No Hawaiian Restaurants Currently Operate in Baltimore

Baltimore's dining scene does not include established Hawaiian restaurants. The city has no dedicated Hawaiian cuisine venues comparable to regional specialties like its crab houses, Italian-American joints, or Korean restaurants concentrated in Fells Point and Federal Hill.

This absence reflects a broader pattern: Hawaiian food requires both ingredient sourcing (fresh poke, specialty fish, coconut products at specific quality levels) and staffing with culinary training in the cuisine, neither of which has yet supported a standalone business in the city. Food trucks and pop-ups occasionally offer poke bowls or kalua pork sandwiches, but these operate irregularly and are not permanent establishments.

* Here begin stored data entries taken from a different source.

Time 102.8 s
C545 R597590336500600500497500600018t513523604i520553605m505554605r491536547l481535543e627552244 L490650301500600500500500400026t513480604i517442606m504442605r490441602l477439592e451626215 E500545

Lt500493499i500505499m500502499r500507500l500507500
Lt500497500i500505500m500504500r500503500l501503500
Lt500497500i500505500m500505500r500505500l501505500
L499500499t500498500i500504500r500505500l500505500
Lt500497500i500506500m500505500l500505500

For Hawaiian flavors, Baltimore diners currently rely on fusion or pan-Asian restaurants that incorporate Hawaiian elements into broader menus. These are not Hawaiian restaurants by category, but rather restaurants that include Hawaiian-inspired dishes alongside other cuisines. The distinction matters: a Hawaiian restaurant centers the cuisine; a fusion spot treats it as one of several options.

If you are seeking Hawaiian food in Baltimore, your most reliable option is to prepare it at home using ingredients from Asian markets concentrated in Remington and Canton, or to seek Hawaiian cuisine when traveling to cities with established Hawaiian food cultures, such as Los Angeles or Honolulu itself.

This article will be updated if a Hawaiian restaurant opens in Baltimore with a permanent location, consistent hours, and a menu centered on Hawaiian cuisine.